これらのナレッジは、先ほど紹介した通り、全体像をまとめた「コーディングガイド」、レイヤーごとのドキュメント、メンテナンス用ドキュメントという構成で配置しています。

エージェントにナレッジを届けるプロンプト設計

ここからは、AIコーディングエージェントにどうナレッジを届けるかです。例えば、エージェントには「ユーザーの要求を確認後、コーディングガイドラインを開き、Semantic Searchで規約を探索しなさい」といったプロンプトを渡すことを想定します。

この指示を受け、エージェントはまずコーディングルールを開きます。次にモデルを実装する場合、ガイド内のリンクからモデル用のルールを正しく検索・参照してくれるはずです。

実際に、架空のキャラクター「ワンバン君」の着せ替え機能APIをAIに作らせて効果を検証しました。プロンプトに機能要求と「コーディングドキュメントを参照せよ」との指示を含めると、Cursorは期待通りにまずコーディングガイドとルール全体を参照し、次にモデルとコントローラーの各ガイドラインを確認した上で実装を開始しました。

Cursorがコーディングガイドとルール全体を参照する

生成されたコードは、以前の失敗例とは異なり、ApplicationRecordを正しく継承しており、コントローラーも適切な形で実装されていました。このように、コーディングドキュメントが正しく参照されていることが確認できます。

ドキュメントをローカルで持つ、もう一つの利点として「AIによる自己修正」が挙げられます。例えば、AIの出力に、本来使うべきBaseSerializerではなくActiveModelSerializerを使ってしまう間違いがあったとします。このような場合も、参照してほしい正しいドキュメント(@)を追加するだけで、AIが自らコードをきれいに修正してくれます。

どう作り・どのようにメンテナンスしていくのか?

最後に、ドキュメントの作成方法です。6つのファイルを手で書くのは大変ですが、暗黙知の言語化は、コードから共通箇所を抽出するタスクと言い換えられます。これはLLMが得意なため、AIに任せることにしました。
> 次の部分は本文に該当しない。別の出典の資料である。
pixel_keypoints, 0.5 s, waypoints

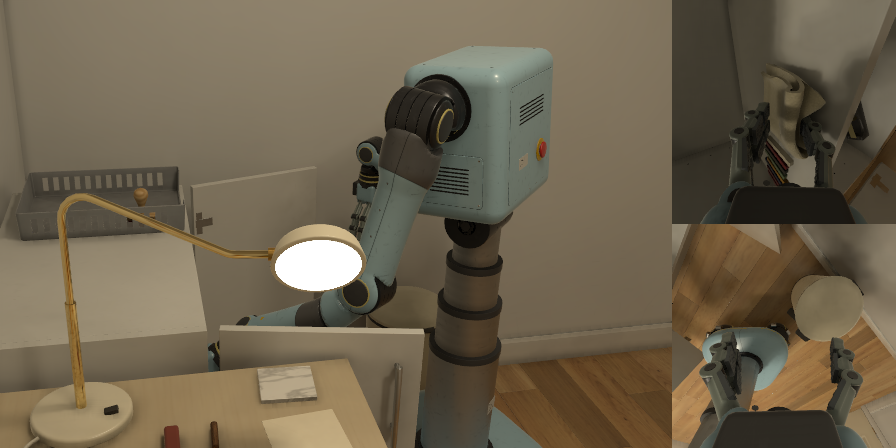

まず、推論力が高くコンテキストウィンドウの大きいモデル(当時はo1 Proを使用)に情報収集とドキュメンテーション戦略を立案させ、その戦略を基にエージェントが探索とドキュメント化を行う、というステップで作成します。プロンプトではlsコマンドの結果などを渡し、「Railsコミッターとして推論せよ」とペルソナを指定しました。余談ですが、このようにおまじないのようなペルソナ設定をすると、モデルがより良い働きをする気がします。

出力されたステップに対し、「もう少しきれいにしてほしい」と指示を加え、人間が介入することを前提とした手順を作成させました。この手順をCursorに渡し、探索とドキュメント化を実行させた結果が、冒頭の長文ドキュメントです。プロンプトも共有しますので、ご興味があればお試しください。

railsコミッターとして推論せよ。
以下のようなディレクトリ校正のrails server mode appがある
このアプリケーション全体のコーディングルールを調査したい(例えば共通して利用している基底クラスがあるのか?など)
どのような戦略を取るべきだろうか?
また、この探索をLLMに行わせる際、そのような指示と方針を定義し与えればrails template的な実装との差分、固有実装について調査させられるだろうか?

```
{{ Isの結果を貼り付ける }}
```

メンテナンスもAIエージェントに任せる

メンテナンスも同様にAIエージェントに任せられます。プロンプトはガイドラインとセットで管理しているため、再実行によるドキュメントの再生成や、差分調査も可能です。最近はAPIコールが可能なエージェントも登場しており、定期的な自動更新も実現できるはずです。

まとめ

本日お話した内容の要点は3つです。

  1. オンボーディングドキュメントはコードと共にリポジトリで集約管理するのが良い
  2. ドキュメントの内容には、品質と再現性を高める共通ナレッジをエージェントが探索しやすい形で言語化して含める
  3. 作成とメンテナンスをAIエージェントに任せることで、低コストな維持が可能になる

今後の展望ですが、まだ発展途上なため、引き続き改善に努めます。社内ではAI技術の検証や導入を推進する委員会が発足しており、環境を整備しながら、変化し続けるコーディング環境に対応できる体制を維持していきます。